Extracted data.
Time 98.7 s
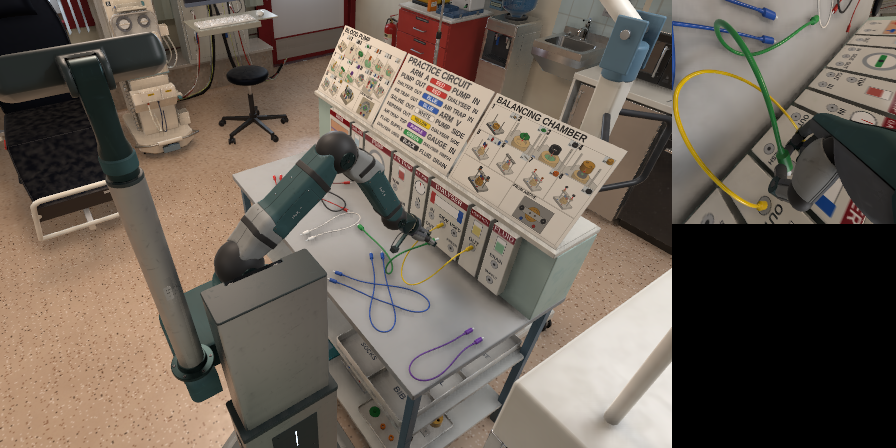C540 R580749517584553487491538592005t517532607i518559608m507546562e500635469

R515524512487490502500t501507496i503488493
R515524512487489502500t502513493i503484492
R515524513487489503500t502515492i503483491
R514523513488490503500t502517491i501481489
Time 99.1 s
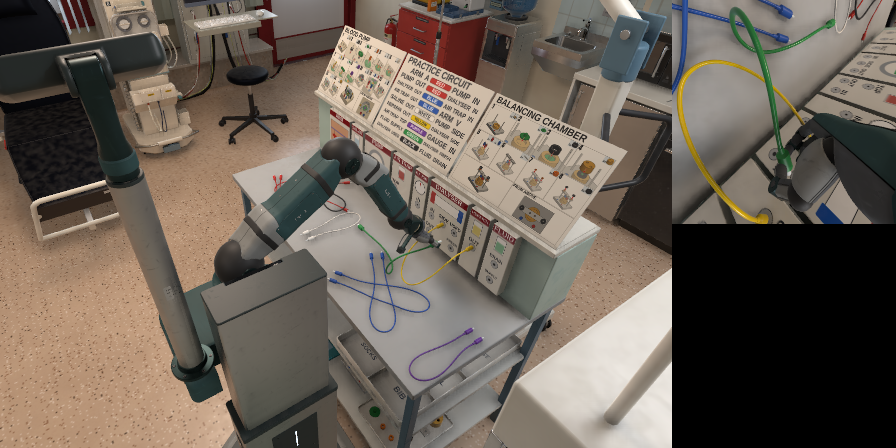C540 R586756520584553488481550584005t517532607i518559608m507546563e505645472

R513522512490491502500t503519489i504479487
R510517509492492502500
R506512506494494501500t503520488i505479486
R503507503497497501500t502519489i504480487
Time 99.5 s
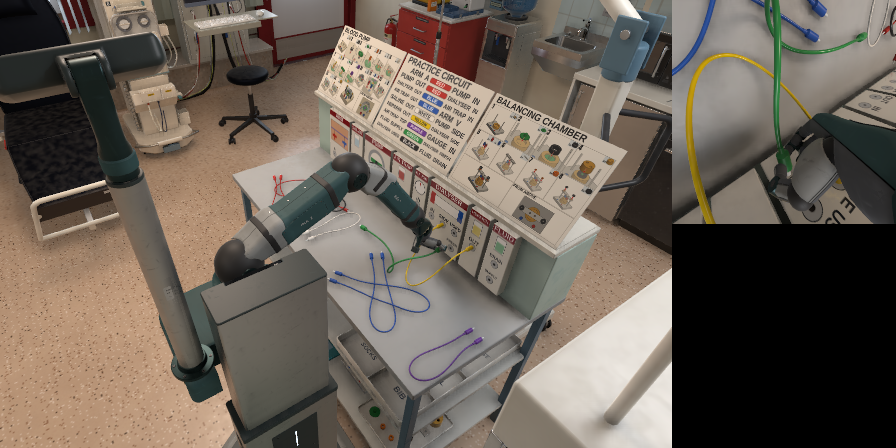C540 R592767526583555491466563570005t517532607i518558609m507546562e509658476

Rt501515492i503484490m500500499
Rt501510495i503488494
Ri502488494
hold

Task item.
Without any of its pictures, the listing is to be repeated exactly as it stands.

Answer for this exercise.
Time 98.7 s
C540 R580749517584553487491538592005t517532607i518559608m507546562e500635469

R515524512487490502500t501507496i503488493
R515524512487489502500t502513493i503484492
R515524513487489503500t502515492i503483491
R514523513488490503500t502517491i501481489
Time 99.1 s
C540 R586756520584553488481550584005t517532607i518559608m507546563e505645472

R513522512490491502500t503519489i504479487
R510517509492492502500
R506512506494494501500t503520488i505479486
R503507503497497501500t502519489i504480487
Time 99.5 s
C540 R592767526583555491466563570005t517532607i518558609m507546562e509658476

Rt501515492i503484490m500500499
Rt501510495i503488494
Ri502488494
hold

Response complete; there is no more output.